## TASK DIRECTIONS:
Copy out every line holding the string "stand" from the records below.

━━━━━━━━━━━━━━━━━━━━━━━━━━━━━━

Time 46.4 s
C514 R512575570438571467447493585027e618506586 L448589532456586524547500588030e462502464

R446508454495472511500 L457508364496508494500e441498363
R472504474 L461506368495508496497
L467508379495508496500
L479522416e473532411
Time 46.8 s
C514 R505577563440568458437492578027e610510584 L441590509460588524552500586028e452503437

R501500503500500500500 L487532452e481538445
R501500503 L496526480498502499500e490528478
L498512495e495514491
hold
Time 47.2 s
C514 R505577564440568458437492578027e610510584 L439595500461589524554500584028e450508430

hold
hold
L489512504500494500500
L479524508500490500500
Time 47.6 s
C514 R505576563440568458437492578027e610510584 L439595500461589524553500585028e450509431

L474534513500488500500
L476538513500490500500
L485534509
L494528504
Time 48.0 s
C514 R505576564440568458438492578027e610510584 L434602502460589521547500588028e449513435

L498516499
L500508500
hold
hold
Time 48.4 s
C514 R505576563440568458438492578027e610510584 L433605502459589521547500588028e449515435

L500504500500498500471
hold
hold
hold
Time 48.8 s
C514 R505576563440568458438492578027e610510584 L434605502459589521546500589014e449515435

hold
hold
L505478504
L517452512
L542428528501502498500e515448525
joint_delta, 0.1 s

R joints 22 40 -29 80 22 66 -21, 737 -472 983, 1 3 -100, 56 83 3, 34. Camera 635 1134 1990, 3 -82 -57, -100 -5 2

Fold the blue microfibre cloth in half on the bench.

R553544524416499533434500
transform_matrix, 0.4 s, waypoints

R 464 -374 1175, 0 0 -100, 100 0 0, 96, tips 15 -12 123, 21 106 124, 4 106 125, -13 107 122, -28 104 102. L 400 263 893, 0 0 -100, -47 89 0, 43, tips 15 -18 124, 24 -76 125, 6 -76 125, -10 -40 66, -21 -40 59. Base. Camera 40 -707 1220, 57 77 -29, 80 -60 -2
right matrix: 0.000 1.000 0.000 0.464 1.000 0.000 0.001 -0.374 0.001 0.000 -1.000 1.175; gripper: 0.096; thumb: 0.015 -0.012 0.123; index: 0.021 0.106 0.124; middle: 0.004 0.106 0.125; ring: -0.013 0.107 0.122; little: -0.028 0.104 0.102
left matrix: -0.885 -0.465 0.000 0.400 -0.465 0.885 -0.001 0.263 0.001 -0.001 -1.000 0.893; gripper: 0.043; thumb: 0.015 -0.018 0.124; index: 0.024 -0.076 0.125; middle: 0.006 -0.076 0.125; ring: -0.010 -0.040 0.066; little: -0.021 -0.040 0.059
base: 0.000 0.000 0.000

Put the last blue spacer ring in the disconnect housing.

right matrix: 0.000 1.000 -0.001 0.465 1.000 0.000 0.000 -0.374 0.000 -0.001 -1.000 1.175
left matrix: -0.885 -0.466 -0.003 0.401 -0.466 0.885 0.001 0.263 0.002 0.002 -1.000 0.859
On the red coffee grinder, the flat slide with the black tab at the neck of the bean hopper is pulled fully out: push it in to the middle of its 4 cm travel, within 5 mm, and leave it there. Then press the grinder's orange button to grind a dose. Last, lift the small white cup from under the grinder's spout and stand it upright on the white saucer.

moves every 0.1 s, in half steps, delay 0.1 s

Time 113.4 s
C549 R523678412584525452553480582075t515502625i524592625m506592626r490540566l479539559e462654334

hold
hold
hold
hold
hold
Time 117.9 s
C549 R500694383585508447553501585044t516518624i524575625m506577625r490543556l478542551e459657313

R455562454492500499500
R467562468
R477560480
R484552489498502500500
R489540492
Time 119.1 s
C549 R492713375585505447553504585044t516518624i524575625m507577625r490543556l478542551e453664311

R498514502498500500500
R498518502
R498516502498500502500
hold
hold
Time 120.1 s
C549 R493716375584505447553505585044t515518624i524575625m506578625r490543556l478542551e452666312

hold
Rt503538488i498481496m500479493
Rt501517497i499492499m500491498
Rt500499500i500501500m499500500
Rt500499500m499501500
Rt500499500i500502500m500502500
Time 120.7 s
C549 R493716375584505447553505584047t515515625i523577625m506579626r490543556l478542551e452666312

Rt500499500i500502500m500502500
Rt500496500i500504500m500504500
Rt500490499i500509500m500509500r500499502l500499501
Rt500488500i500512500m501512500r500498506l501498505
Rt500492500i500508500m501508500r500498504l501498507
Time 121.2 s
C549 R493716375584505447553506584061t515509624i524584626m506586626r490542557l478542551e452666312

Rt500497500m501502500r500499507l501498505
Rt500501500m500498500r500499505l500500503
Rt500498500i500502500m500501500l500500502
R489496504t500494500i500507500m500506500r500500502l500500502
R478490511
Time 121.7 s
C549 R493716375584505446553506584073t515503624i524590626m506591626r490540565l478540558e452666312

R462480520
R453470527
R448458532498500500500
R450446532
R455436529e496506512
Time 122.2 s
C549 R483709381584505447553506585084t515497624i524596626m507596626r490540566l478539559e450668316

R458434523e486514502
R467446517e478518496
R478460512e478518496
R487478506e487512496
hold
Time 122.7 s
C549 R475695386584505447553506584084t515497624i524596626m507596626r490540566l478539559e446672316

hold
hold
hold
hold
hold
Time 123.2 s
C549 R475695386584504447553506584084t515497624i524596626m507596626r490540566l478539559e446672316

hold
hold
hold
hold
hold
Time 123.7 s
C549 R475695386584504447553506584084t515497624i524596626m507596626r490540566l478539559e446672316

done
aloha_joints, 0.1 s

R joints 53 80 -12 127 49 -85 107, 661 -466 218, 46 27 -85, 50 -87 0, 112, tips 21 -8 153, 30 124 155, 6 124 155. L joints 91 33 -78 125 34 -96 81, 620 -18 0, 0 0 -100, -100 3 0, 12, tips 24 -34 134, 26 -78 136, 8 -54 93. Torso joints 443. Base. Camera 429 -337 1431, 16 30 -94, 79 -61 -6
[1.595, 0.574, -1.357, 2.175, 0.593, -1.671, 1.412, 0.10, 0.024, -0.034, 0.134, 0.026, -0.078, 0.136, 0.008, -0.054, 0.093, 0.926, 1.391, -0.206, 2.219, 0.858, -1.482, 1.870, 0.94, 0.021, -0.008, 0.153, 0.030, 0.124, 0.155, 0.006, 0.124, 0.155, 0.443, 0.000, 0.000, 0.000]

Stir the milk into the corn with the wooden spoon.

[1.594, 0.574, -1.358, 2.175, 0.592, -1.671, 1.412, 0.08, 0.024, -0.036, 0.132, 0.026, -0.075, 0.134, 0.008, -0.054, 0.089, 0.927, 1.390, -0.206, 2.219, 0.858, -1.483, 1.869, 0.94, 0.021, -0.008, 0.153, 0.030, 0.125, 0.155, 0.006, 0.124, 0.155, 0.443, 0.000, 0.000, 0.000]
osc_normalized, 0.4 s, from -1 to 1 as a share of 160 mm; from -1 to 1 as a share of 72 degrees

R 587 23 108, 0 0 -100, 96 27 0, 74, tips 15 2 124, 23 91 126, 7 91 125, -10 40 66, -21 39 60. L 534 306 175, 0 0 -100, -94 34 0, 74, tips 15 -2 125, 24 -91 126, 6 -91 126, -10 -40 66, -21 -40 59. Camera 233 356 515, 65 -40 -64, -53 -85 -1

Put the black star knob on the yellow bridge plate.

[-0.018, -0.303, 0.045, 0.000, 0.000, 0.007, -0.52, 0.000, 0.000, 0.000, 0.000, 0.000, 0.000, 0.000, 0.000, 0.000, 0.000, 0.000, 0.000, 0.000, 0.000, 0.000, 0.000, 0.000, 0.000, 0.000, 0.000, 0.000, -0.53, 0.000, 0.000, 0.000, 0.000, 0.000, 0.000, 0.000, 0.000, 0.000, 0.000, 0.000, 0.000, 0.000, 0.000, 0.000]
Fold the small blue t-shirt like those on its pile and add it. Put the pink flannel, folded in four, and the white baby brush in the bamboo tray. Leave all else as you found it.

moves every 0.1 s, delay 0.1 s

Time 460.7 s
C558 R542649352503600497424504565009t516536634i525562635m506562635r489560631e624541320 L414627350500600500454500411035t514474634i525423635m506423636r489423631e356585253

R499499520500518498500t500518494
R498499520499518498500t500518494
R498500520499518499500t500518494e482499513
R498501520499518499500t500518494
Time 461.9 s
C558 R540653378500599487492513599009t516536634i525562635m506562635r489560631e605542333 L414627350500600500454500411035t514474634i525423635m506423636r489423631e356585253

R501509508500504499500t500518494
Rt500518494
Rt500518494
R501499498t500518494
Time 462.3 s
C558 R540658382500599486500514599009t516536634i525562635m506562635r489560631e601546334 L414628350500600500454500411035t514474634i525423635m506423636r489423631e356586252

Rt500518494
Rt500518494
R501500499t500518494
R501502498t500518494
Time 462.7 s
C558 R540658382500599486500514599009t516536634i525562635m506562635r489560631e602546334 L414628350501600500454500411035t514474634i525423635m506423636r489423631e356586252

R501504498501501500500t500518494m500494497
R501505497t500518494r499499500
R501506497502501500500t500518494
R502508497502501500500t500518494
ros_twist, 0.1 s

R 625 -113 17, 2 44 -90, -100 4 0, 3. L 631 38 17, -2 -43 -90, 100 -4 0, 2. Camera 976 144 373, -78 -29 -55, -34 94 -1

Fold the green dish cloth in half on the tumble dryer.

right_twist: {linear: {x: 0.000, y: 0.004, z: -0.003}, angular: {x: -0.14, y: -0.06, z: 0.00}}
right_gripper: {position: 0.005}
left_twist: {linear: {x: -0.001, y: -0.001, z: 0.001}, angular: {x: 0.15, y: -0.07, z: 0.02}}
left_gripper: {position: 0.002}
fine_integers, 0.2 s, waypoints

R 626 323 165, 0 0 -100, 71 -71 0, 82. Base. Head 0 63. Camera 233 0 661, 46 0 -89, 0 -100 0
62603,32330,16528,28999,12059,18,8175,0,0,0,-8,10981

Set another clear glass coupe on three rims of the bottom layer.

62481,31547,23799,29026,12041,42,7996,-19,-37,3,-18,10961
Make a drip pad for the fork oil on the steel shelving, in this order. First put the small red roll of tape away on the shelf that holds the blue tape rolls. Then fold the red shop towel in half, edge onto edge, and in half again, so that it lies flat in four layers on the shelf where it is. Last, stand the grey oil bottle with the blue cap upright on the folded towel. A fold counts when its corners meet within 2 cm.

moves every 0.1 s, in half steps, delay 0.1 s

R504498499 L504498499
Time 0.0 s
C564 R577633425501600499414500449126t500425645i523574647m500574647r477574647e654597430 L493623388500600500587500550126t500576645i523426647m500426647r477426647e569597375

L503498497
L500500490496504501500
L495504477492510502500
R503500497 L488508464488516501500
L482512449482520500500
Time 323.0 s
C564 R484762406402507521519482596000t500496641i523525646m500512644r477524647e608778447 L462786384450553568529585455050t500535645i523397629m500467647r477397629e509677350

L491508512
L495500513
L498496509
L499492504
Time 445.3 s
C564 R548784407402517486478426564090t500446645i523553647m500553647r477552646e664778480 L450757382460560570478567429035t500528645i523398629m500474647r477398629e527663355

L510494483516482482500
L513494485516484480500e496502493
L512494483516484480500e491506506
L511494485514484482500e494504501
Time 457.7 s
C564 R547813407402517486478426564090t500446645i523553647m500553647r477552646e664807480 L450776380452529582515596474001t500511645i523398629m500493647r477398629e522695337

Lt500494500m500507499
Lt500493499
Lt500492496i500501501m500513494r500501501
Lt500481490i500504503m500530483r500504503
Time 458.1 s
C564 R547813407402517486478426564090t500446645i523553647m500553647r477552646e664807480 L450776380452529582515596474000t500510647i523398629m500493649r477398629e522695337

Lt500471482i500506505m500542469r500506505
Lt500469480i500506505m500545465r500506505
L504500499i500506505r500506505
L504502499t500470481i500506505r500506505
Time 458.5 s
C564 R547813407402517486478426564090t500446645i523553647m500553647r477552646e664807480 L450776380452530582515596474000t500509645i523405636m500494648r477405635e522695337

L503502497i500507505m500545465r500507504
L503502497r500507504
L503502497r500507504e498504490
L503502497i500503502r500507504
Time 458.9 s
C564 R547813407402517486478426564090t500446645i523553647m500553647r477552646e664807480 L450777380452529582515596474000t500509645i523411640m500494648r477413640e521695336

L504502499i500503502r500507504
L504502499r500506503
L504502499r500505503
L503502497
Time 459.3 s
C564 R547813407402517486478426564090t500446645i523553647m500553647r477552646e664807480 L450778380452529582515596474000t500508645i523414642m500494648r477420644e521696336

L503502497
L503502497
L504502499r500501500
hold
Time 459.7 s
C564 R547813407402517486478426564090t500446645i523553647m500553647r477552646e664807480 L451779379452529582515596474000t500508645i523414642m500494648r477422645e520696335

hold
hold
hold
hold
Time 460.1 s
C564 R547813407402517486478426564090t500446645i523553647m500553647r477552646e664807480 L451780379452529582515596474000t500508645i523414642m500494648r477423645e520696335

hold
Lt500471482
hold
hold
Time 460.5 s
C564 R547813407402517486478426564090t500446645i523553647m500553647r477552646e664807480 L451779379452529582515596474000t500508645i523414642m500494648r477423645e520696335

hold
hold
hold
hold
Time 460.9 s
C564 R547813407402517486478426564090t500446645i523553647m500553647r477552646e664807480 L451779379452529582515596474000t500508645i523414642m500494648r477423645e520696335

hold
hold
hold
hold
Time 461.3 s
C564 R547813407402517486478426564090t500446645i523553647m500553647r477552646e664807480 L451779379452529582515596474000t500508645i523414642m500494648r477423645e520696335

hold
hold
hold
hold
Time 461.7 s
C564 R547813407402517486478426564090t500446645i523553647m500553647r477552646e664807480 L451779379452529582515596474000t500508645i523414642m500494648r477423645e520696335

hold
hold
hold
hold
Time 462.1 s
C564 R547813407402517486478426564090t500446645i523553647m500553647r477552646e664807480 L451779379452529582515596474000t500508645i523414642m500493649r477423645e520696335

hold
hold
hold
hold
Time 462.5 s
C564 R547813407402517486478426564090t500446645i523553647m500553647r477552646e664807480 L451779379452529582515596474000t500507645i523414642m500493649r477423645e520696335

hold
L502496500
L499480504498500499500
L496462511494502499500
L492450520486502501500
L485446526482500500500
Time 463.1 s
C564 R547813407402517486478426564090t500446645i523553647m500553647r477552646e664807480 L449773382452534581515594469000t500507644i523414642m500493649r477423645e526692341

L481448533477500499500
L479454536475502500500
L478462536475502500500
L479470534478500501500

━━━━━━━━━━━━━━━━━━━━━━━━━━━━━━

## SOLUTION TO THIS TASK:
On the red coffee grinder, the flat slide with the black tab at the neck of the bean hopper is pulled fully out: push it in to the middle of its 4 cm travel, within 5 mm, and leave it there. Then press the grinder's orange button to grind a dose. Last, lift the small white cup from under the grinder's spout and stand it upright on the white saucer.
Make a drip pad for the fork oil on the steel shelving, in this order. First put the small red roll of tape away on the shelf that holds the blue tape rolls. Then fold the red shop towel in half, edge onto edge, and in half again, so that it lies flat in four layers on the shelf where it is. Last, stand the grey oil bottle with the blue cap upright on the folded towel. A fold counts when its corners meet within 2 cm.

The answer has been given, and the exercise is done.